陳友諒道:“幫主他老人家近來大病初愈,身子不適,你是客人,我們讓你三分。若再胡言亂道,得罪莫怪。”說到最後兩句,已是聲色俱厲。

那黃衫女子神色漠然,依舊對他置之不理,轉而吩咐一個黑衣少女讓她把信還給掌棒龍頭。

掌棒龍頭一見那信,登時滿臉紫脹,叫罵起來,原來他在途中被盜了書信,不得已之下只能折返,張無忌瞥見了信封上韓山童幾個字,料知丐幫扣了韓林兒,這十有八九是對韓山童的招降信,不由得對阻住此事的黃衫女子好生感激。

陳友諒卻是臉色越來越難看,他斷了一臂,疼痛難耐,可麻煩的事卻一件接一件絡繹不絕,正欲叫人送客,不料那黃衫女子卻一指那女童手裏的青竹棒,問道:“你們可認得這根打狗棒?”

群丐早認出這是本幫幫主信物打狗棒,卻不明何以會落入旁人手中,各人的眼光都瞧著史火龍,但見他臉色慘白,不知所措。

傳功、執法二長老前後求了綠棒觀看,見這棒晶潤如玉,堅硬勝鐵,確是要本幫幫主的信物無疑,只得面面相覷,一頭霧水。

這時黃衫少女附身囑咐了那女童什麽,便見那女童朝史火龍撲上去,陳友諒見狀擡手就往那女童身上抓去,可還沒碰到她,身子就被摔飛出去,張無忌看得真切,那黃衫女子輕輕揮了揮手,袖子掃到陳友諒胸口便將他甩了出去,招式與那青衣人竟有幾分相似。

史火龍見無人擋在面前,更是抖如篩糠,被一個十二三歲的女童近身都沒半點反應。

“你害死我爹爹,害死我爹爹,你這惡賊。”及他身前,那女童忽地哭喊出聲,似已忍耐許久,抓住他亂撕亂打,她身形尚小,只打得到史火龍肚子,黃衫女子手臂又一動,那人的腦袋便被按了下來,一下被女童抓住頭發。

一扯之下,滿頭頭發忽然盡皆跌落,露出油光晶亮的一個光頭,原來他竟是個禿頭,頭上戴的是假發。
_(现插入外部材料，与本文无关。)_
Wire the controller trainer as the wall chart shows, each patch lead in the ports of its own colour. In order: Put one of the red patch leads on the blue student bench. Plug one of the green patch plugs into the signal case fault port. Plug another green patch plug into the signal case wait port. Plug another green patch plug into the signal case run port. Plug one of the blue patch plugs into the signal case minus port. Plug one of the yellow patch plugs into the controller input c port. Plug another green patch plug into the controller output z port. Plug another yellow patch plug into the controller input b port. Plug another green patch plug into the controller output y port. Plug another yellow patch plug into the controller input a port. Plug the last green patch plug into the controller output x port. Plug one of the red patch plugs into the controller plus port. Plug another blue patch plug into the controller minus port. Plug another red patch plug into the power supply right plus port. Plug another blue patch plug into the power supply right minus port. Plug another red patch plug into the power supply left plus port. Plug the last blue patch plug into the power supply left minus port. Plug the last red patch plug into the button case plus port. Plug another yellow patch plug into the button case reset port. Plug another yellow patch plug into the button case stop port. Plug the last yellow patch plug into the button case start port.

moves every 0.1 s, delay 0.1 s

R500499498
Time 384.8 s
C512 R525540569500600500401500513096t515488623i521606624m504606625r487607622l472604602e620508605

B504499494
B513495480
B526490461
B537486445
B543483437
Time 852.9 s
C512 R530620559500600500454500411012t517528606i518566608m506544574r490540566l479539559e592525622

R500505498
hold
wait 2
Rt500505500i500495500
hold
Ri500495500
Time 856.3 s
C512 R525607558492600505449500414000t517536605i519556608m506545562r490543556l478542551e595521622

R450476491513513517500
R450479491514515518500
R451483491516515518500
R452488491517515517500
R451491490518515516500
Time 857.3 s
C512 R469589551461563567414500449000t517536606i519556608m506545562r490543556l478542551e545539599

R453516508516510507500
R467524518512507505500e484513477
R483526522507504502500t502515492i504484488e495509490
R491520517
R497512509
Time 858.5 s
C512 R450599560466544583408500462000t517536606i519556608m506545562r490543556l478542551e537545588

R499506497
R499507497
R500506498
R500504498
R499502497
之後那女童又抓下了他一塊鼻子,卻無鮮血流出,眾人驚奇已極,凝目細看,原來他鼻子低塌,那高鼻子也是假裝的。

事已至此,便是瞎子也能看出個究竟了,這個史火龍是人冒充的。

掌棒龍頭性如烈火,上前左右開弓,啪啪啪啪打了他七八個重重的耳光。那假幫主雙頰紅腫,連連求饒:“不幹我事,不幹我事。是陳……陳長老叫我幹的。”

餘下丐幫弟子立即去找陳友諒,卻已不見他人影,料想他一見事情敗露,早已逃之夭夭。

執法長老連忙叫了幾個七袋弟子去追。

原來那女童姓史名紅石,是史火龍史幫主的獨生女兒。史幫主遭成昆暗算,臨危之時,要他夫人抱了這孩子,攜帶打狗棒前來找那黃衫女子,替他報仇雪恨。

那黃衫女子祖上與當時丐幫幫主交好,見了打狗棒自是不會坐視不理,多方打探後至今日前來,撞上張無忌攜明教上門討人,直鬧得丐幫雞飛狗跳。

那黃衫女子將史紅石交還給丐幫後就離去了,一如來時那般摸不著蹤跡,那青衣人卻比她還早走了一步,發生的事太多,塞得張無忌腦子亂哄哄的,待情緒稍平靜後他記起趙敏還受著傷,卻發現她原本站立的地方已空空如也。

再熱鬧也敵不過曲終人散。

“你要留下?”城郊,黃衫女子淡淡地問前來辭行的青衣人,不待對方回答便自言自語道,“也好。”

說罷將一個玉瓶拋給對方,而後便翩然離去。

“好自為之,再亂使那陰毒的功夫,莫怪我替你師祖清理門戶。”

話音未落,身影已渺無蹤影。

青衣人嘆了一口氣,摘下面具,露出一張蒼白的臉,正是之前被黃衫女子救走的周芷若。

她隨手將面具拋擲於地,便往城裏走去。

傷已痊愈,卻因心事而步履蹣跚。